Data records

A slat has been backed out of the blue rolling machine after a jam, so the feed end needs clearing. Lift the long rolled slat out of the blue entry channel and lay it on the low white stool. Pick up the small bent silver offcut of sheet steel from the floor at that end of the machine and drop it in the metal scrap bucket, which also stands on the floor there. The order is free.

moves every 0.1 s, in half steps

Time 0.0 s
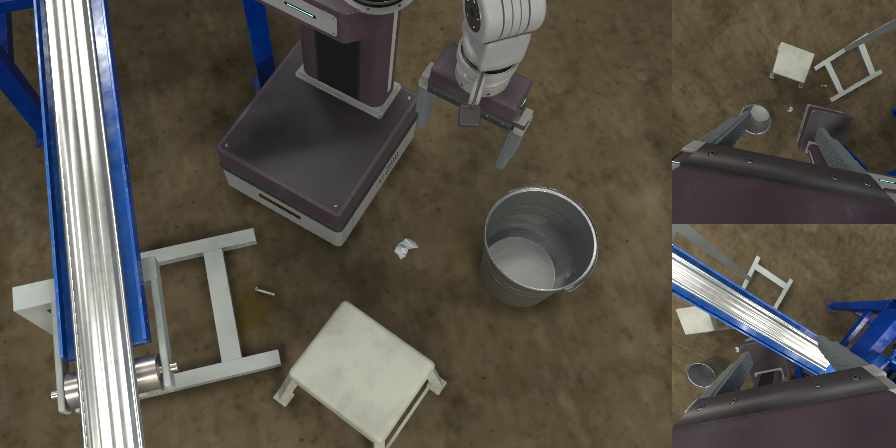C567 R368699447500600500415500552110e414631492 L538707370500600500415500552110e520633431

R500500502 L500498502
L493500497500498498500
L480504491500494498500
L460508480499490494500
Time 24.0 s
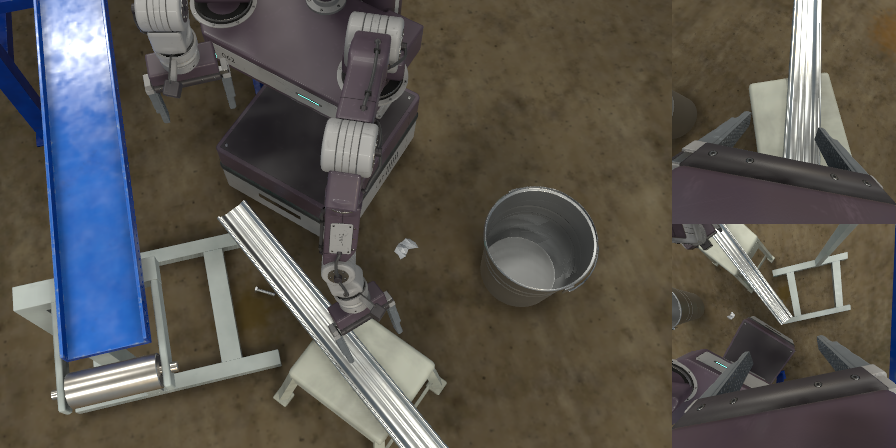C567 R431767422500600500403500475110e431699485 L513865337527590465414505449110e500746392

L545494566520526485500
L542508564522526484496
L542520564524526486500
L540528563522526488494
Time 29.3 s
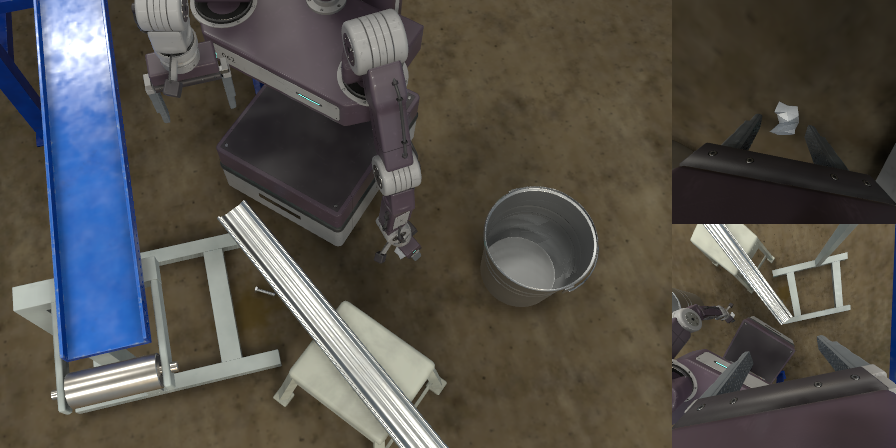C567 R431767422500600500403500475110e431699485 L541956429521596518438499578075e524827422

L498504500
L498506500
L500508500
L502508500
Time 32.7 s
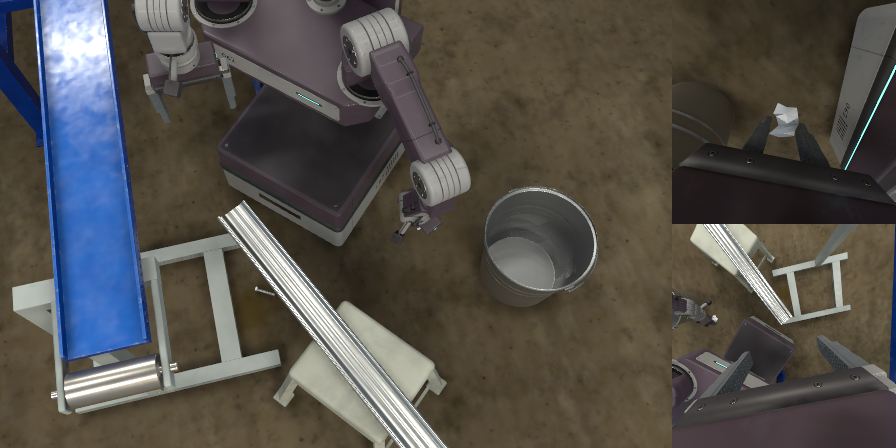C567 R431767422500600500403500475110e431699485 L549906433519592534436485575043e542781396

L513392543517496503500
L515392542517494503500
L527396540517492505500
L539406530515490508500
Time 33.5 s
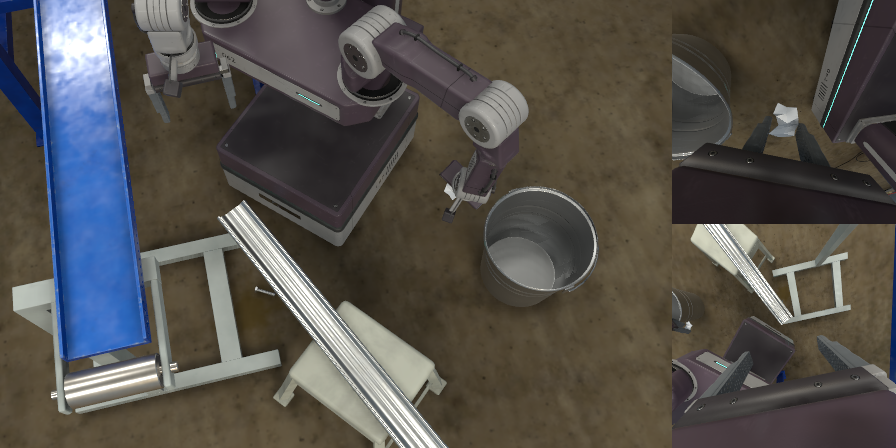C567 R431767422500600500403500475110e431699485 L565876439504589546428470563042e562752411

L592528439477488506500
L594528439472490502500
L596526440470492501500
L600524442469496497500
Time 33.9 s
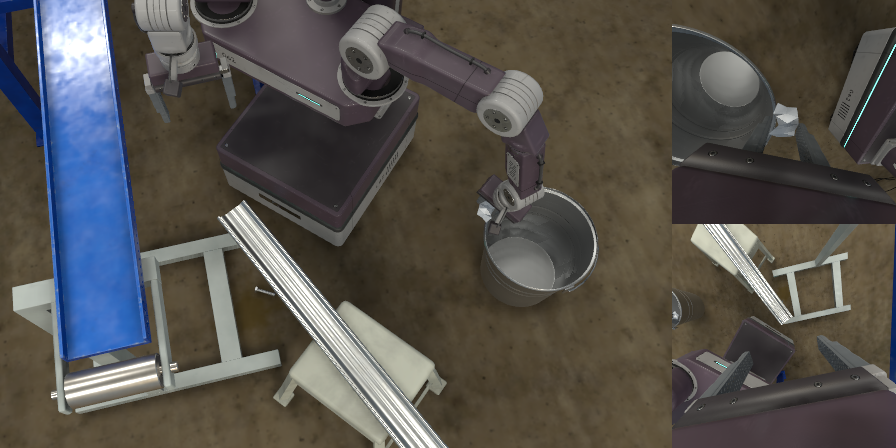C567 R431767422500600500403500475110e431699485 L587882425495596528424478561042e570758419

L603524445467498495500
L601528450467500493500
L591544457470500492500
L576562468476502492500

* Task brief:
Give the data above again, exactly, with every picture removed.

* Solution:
A slat has been backed out of the blue rolling machine after a jam, so the feed end needs clearing. Lift the long rolled slat out of the blue entry channel and lay it on the low white stool. Pick up the small bent silver offcut of sheet steel from the floor at that end of the machine and drop it in the metal scrap bucket, which also stands on the floor there. The order is free.

moves every 0.1 s, in half steps

Time 0.0 s
C567 R368699447500600500415500552110e414631492 L538707370500600500415500552110e520633431

R500500502 L500498502
L493500497500498498500
L480504491500494498500
L460508480499490494500
Time 24.0 s
C567 R431767422500600500403500475110e431699485 L513865337527590465414505449110e500746392

L545494566520526485500
L542508564522526484496
L542520564524526486500
L540528563522526488494
Time 29.3 s
C567 R431767422500600500403500475110e431699485 L541956429521596518438499578075e524827422

L498504500
L498506500
L500508500
L502508500
Time 32.7 s
C567 R431767422500600500403500475110e431699485 L549906433519592534436485575043e542781396

L513392543517496503500
L515392542517494503500
L527396540517492505500
L539406530515490508500
Time 33.5 s
C567 R431767422500600500403500475110e431699485 L565876439504589546428470563042e562752411

L592528439477488506500
L594528439472490502500
L596526440470492501500
L600524442469496497500
Time 33.9 s
C567 R431767422500600500403500475110e431699485 L587882425495596528424478561042e570758419

L603524445467498495500
L601528450467500493500
L591544457470500492500
L576562468476502492500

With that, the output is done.